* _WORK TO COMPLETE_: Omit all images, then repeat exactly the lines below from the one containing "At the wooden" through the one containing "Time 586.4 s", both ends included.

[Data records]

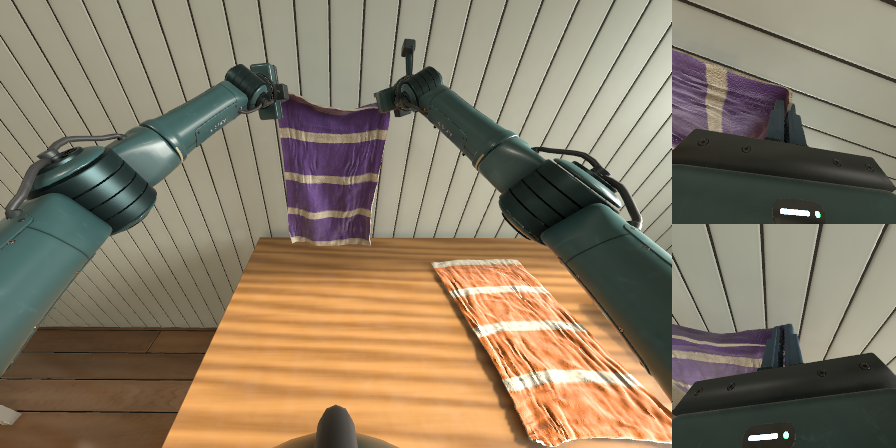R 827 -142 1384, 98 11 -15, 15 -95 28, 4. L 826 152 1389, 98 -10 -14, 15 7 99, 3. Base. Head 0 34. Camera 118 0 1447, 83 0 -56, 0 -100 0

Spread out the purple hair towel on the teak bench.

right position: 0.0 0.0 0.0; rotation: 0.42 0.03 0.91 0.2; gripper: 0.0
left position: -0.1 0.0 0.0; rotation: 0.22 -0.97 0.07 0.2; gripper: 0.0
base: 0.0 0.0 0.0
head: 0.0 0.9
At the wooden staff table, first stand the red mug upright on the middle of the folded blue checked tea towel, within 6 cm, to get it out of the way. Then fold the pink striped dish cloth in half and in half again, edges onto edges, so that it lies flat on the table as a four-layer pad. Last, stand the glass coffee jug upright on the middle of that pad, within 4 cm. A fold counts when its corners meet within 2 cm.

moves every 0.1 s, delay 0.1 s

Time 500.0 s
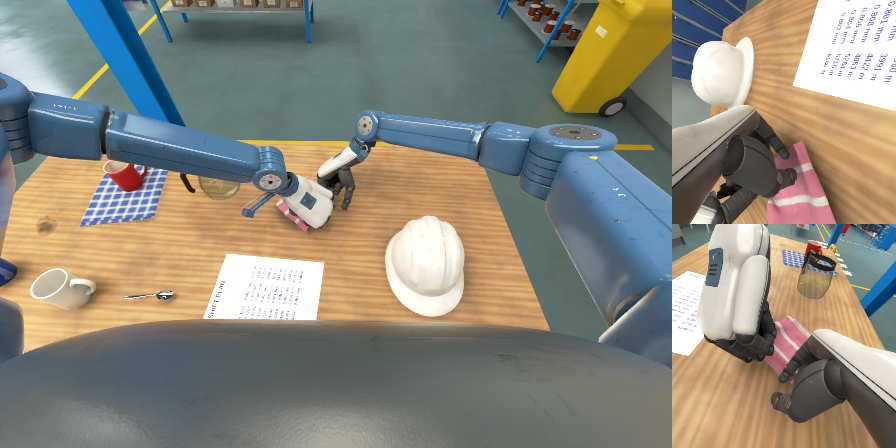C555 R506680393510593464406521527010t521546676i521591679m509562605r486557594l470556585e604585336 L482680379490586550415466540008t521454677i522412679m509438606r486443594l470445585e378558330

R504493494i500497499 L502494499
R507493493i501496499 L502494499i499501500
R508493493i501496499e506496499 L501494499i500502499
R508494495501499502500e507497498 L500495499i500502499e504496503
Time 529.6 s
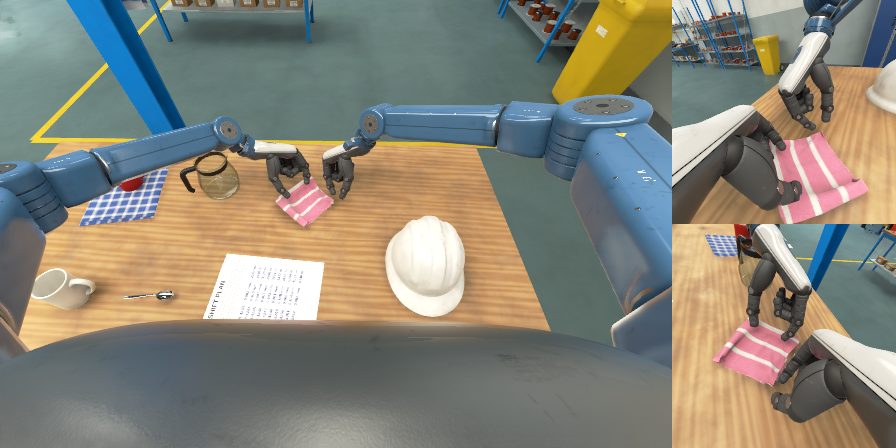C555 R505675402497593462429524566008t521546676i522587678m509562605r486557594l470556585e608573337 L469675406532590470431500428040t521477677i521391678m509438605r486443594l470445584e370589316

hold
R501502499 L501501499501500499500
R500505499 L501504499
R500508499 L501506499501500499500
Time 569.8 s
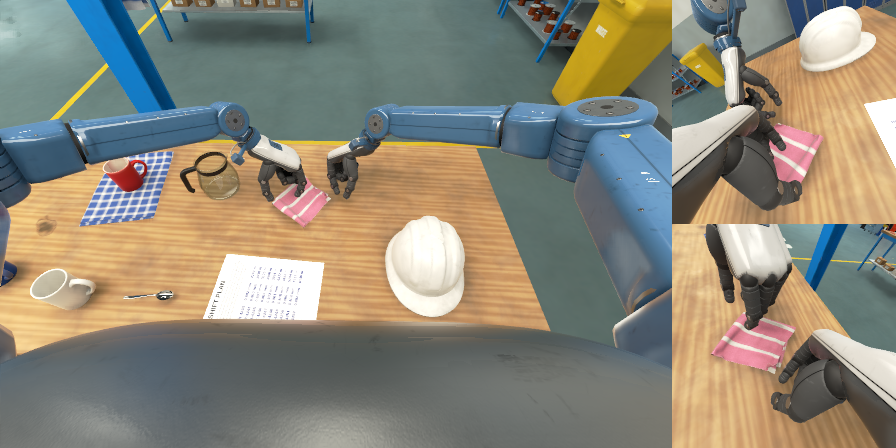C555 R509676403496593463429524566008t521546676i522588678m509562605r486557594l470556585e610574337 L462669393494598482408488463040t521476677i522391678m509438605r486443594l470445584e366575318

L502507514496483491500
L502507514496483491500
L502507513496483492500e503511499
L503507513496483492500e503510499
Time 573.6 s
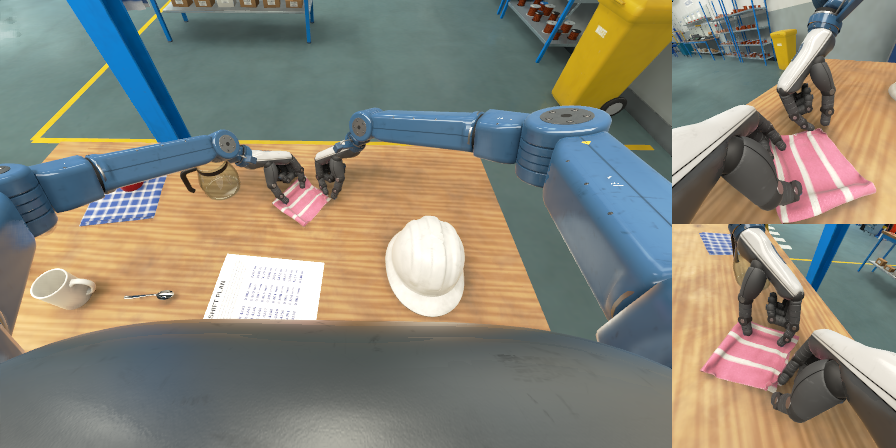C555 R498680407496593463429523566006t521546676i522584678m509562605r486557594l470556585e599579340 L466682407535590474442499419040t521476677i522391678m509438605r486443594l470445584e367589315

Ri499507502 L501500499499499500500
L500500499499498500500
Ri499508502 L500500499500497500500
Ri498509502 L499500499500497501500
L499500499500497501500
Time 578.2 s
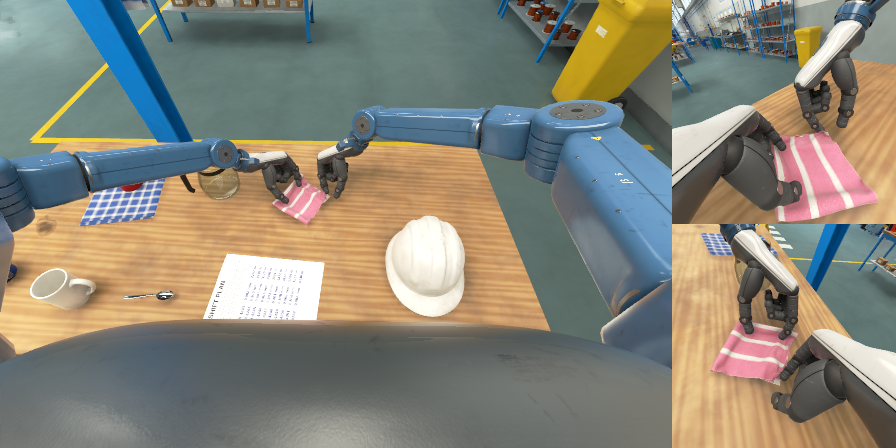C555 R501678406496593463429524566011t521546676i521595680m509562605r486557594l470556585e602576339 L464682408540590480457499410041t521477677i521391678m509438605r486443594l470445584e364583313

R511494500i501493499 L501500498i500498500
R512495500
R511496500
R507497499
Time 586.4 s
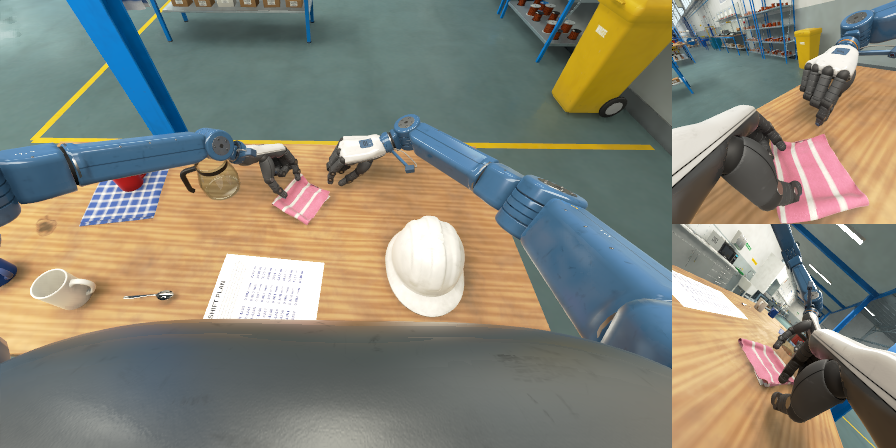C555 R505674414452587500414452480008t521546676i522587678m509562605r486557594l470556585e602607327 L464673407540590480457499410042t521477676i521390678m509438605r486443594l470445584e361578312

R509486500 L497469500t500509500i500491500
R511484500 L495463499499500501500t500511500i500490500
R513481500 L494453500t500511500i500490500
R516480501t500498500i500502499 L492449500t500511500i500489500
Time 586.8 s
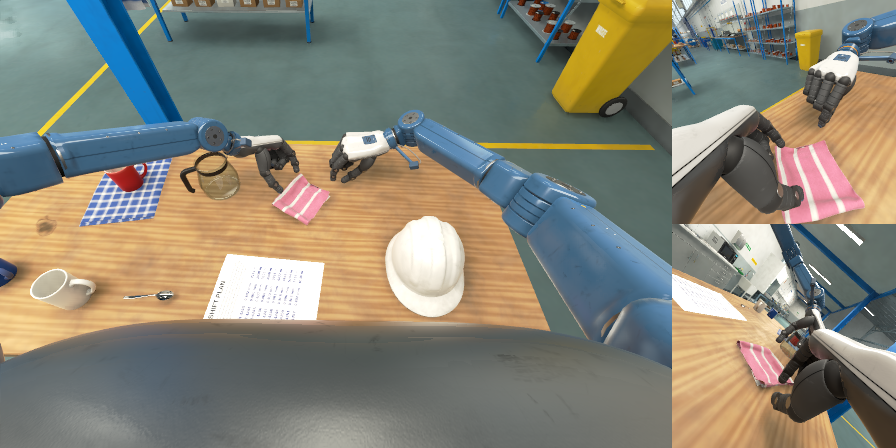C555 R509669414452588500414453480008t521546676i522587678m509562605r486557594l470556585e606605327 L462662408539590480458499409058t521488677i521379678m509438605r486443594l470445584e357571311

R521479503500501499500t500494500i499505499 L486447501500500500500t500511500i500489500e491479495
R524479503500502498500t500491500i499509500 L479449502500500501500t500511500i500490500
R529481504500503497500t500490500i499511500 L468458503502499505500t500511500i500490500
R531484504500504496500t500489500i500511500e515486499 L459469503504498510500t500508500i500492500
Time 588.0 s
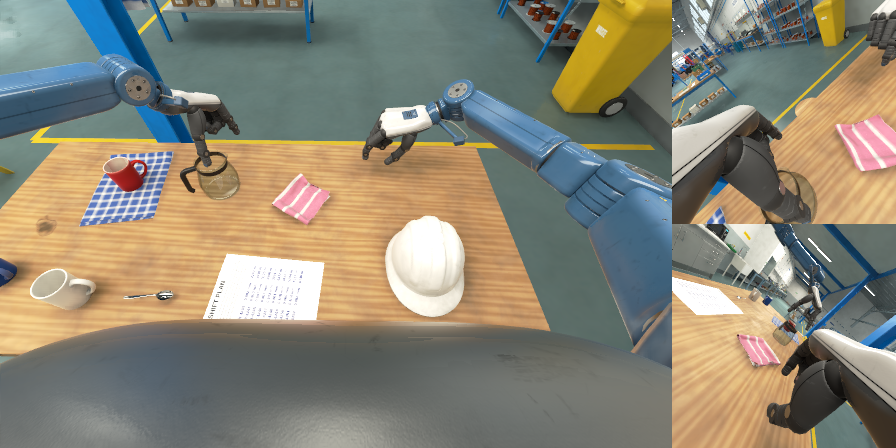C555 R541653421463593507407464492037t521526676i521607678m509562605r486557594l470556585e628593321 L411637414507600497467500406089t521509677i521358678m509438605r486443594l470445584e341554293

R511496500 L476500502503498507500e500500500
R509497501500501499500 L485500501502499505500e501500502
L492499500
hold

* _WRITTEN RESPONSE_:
At the wooden staff table, first stand the red mug upright on the middle of the folded blue checked tea towel, within 6 cm, to get it out of the way. Then fold the pink striped dish cloth in half and in half again, edges onto edges, so that it lies flat on the table as a four-layer pad. Last, stand the glass coffee jug upright on the middle of that pad, within 4 cm. A fold counts when its corners meet within 2 cm.

moves every 0.1 s, delay 0.1 s

Time 500.0 s
C555 R506680393510593464406521527010t521546676i521591679m509562605r486557594l470556585e604585336 L482680379490586550415466540008t521454677i522412679m509438606r486443594l470445585e378558330

R504493494i500497499 L502494499
R507493493i501496499 L502494499i499501500
R508493493i501496499e506496499 L501494499i500502499
R508494495501499502500e507497498 L500495499i500502499e504496503
Time 529.6 s
C555 R505675402497593462429524566008t521546676i522587678m509562605r486557594l470556585e608573337 L469675406532590470431500428040t521477677i521391678m509438605r486443594l470445584e370589316

hold
R501502499 L501501499501500499500
R500505499 L501504499
R500508499 L501506499501500499500
Time 569.8 s
C555 R509676403496593463429524566008t521546676i522588678m509562605r486557594l470556585e610574337 L462669393494598482408488463040t521476677i522391678m509438605r486443594l470445584e366575318

L502507514496483491500
L502507514496483491500
L502507513496483492500e503511499
L503507513496483492500e503510499
Time 573.6 s
C555 R498680407496593463429523566006t521546676i522584678m509562605r486557594l470556585e599579340 L466682407535590474442499419040t521476677i522391678m509438605r486443594l470445584e367589315

Ri499507502 L501500499499499500500
L500500499499498500500
Ri499508502 L500500499500497500500
Ri498509502 L499500499500497501500
L499500499500497501500
Time 578.2 s
C555 R501678406496593463429524566011t521546676i521595680m509562605r486557594l470556585e602576339 L464682408540590480457499410041t521477677i521391678m509438605r486443594l470445584e364583313

R511494500i501493499 L501500498i500498500
R512495500
R511496500
R507497499
Time 586.4 s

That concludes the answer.